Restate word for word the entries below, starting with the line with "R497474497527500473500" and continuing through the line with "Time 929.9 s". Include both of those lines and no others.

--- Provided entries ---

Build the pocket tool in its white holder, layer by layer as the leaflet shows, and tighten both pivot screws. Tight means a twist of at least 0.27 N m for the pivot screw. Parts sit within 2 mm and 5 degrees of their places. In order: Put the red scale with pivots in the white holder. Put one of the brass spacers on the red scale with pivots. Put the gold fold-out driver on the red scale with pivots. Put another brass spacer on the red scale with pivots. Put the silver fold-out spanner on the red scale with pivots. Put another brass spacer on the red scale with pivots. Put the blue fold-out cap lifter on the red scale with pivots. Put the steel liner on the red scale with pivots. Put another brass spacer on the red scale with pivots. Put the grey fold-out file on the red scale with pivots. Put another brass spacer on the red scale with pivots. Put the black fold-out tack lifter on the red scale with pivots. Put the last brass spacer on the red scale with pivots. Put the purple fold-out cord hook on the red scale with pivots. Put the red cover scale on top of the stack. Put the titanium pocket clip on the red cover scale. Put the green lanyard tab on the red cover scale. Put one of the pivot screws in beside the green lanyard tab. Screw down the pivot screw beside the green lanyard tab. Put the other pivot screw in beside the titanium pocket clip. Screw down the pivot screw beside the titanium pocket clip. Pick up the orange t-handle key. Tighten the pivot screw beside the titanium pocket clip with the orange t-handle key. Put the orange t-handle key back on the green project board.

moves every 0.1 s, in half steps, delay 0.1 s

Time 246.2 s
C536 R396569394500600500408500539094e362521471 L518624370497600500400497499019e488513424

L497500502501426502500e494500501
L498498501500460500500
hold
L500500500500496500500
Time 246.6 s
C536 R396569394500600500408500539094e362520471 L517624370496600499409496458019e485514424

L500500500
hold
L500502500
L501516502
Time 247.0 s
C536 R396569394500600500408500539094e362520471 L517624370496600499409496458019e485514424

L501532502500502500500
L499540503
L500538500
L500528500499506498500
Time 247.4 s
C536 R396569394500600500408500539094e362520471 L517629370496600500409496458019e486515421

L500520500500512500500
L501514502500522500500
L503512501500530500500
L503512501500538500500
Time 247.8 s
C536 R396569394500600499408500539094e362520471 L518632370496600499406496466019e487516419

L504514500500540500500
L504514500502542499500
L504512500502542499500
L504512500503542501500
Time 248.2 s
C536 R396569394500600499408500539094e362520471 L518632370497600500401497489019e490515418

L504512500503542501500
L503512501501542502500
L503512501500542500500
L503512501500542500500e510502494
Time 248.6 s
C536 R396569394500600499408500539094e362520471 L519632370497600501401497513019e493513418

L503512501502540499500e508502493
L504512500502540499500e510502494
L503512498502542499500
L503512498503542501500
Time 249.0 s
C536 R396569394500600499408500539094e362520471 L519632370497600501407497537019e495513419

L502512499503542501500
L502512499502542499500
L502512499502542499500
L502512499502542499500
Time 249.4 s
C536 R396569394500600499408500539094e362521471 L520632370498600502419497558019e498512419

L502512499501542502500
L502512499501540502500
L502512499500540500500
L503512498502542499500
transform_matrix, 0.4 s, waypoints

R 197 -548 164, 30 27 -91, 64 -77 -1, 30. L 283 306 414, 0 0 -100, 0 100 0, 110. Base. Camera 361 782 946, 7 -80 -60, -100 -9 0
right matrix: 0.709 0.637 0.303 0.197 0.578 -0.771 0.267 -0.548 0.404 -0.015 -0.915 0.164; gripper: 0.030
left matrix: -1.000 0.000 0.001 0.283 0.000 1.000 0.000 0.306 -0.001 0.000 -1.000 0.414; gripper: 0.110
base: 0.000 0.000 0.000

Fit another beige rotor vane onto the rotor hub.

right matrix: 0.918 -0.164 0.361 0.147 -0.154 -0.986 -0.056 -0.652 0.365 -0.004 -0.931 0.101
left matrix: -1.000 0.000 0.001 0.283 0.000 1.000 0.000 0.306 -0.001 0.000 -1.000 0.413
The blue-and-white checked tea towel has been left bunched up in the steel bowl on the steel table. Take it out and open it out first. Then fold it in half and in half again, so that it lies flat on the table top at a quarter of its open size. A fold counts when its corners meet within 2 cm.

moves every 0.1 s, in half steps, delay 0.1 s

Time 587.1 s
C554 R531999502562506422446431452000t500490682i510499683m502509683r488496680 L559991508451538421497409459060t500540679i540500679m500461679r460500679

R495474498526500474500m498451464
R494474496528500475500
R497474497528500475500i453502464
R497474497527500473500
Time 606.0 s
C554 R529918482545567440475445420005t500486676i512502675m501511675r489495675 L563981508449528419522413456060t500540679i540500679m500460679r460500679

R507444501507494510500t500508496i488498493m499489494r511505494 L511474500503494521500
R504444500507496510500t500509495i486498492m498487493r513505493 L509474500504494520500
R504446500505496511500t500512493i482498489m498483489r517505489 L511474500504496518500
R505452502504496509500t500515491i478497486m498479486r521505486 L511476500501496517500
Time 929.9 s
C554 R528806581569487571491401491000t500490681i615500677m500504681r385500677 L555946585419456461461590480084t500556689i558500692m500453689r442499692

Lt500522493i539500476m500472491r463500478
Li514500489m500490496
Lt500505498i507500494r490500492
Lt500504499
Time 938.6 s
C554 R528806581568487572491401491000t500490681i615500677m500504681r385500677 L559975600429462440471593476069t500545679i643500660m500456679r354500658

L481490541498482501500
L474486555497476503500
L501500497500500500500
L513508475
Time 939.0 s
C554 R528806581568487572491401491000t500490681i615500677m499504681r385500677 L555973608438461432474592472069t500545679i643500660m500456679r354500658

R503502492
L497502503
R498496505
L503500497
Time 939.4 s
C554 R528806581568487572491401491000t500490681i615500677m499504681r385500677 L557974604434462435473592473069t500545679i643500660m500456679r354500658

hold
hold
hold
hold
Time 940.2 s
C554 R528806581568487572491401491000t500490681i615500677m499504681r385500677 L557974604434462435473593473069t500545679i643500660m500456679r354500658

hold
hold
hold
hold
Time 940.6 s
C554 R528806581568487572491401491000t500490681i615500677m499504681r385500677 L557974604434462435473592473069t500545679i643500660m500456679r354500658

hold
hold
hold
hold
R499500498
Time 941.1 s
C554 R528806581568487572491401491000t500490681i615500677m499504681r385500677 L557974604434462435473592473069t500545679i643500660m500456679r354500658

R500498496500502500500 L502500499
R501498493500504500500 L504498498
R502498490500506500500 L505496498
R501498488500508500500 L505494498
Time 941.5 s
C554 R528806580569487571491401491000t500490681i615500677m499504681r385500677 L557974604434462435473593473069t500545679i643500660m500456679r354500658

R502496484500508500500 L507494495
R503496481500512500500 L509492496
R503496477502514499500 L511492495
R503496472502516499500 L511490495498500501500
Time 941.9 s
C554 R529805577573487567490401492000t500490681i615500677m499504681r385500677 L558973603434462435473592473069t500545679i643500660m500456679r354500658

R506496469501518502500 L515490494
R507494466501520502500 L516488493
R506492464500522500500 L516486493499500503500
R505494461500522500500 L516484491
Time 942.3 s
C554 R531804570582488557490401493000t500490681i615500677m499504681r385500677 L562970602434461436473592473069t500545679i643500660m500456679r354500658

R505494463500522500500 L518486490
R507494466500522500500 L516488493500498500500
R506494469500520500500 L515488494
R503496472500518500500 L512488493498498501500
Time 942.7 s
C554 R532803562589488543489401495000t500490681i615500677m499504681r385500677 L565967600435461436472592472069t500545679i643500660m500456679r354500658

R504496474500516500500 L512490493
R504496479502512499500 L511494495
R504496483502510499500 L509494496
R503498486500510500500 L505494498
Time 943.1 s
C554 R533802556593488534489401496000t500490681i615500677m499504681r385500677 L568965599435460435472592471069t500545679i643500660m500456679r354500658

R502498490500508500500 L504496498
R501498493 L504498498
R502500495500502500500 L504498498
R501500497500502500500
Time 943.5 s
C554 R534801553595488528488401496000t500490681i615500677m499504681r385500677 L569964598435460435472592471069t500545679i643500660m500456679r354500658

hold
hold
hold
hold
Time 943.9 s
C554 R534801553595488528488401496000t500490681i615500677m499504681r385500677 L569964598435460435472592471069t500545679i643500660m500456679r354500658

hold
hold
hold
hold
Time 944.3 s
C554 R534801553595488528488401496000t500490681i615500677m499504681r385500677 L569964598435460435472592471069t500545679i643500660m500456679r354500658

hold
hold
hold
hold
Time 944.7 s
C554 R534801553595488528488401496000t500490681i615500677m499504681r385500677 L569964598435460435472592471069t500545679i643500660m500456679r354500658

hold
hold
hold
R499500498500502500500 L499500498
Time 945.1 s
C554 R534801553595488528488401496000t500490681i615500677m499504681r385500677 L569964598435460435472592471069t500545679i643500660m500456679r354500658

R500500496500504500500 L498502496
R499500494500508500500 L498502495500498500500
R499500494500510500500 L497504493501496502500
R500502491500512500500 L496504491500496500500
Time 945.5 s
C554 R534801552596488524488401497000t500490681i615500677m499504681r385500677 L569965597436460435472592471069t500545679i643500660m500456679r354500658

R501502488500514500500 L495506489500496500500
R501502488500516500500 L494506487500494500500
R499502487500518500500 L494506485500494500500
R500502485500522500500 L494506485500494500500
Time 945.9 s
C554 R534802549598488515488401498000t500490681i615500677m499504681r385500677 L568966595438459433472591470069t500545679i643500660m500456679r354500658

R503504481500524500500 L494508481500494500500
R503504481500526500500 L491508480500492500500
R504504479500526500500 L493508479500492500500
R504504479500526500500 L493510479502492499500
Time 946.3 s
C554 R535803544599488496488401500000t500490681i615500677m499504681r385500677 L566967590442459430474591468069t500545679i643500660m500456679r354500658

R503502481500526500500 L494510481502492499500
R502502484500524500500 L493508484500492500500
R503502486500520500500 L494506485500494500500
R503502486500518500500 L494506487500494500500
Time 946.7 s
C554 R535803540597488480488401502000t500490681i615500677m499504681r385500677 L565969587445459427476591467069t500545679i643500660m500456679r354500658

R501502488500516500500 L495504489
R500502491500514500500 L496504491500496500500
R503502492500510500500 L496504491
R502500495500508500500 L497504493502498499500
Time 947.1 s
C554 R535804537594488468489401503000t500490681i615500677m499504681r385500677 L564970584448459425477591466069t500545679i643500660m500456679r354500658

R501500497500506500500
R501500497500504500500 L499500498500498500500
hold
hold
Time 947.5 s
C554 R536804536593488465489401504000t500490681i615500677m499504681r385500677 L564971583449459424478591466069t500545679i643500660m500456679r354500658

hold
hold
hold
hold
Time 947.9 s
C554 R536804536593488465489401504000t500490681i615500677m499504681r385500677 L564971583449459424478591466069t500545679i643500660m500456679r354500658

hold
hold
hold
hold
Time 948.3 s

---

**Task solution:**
R497474497527500473500
Time 606.0 s
C554 R529918482545567440475445420005t500486676i512502675m501511675r489495675 L563981508449528419522413456060t500540679i540500679m500460679r460500679

R507444501507494510500t500508496i488498493m499489494r511505494 L511474500503494521500
R504444500507496510500t500509495i486498492m498487493r513505493 L509474500504494520500
R504446500505496511500t500512493i482498489m498483489r517505489 L511474500504496518500
R505452502504496509500t500515491i478497486m498479486r521505486 L511476500501496517500
Time 929.9 s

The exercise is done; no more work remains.